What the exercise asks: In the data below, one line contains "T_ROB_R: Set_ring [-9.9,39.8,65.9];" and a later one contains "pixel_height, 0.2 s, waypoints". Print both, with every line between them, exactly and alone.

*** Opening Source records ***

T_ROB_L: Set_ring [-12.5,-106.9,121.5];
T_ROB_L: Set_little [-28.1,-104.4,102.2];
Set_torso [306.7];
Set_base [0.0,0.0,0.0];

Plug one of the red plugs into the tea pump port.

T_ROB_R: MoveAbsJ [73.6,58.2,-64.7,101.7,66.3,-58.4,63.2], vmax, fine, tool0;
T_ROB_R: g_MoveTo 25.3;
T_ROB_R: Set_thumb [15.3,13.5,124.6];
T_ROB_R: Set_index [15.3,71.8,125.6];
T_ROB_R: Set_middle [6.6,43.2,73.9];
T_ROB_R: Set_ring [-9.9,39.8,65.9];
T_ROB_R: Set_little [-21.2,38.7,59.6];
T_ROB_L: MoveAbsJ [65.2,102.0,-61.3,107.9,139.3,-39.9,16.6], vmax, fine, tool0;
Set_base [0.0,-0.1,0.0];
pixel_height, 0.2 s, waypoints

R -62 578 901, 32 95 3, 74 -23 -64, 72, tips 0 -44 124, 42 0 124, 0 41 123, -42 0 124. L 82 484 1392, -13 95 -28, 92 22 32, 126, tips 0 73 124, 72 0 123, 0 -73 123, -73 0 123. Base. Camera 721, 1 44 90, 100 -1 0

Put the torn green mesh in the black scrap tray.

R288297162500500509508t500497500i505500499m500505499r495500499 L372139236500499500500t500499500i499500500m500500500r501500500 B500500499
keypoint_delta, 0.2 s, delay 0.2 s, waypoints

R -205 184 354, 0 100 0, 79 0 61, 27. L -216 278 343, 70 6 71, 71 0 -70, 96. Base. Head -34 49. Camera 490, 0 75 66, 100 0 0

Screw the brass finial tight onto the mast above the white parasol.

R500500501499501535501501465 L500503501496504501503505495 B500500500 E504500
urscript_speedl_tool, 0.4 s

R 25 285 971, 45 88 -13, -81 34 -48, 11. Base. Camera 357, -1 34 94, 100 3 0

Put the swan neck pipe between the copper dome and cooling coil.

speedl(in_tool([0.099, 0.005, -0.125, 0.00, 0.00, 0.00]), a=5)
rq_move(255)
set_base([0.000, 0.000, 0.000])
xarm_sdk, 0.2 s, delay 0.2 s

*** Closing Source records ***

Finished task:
T_ROB_R: Set_ring [-9.9,39.8,65.9];
T_ROB_R: Set_little [-21.2,38.7,59.6];
T_ROB_L: MoveAbsJ [65.2,102.0,-61.3,107.9,139.3,-39.9,16.6], vmax, fine, tool0;
Set_base [0.0,-0.1,0.0];
pixel_height, 0.2 s, waypoints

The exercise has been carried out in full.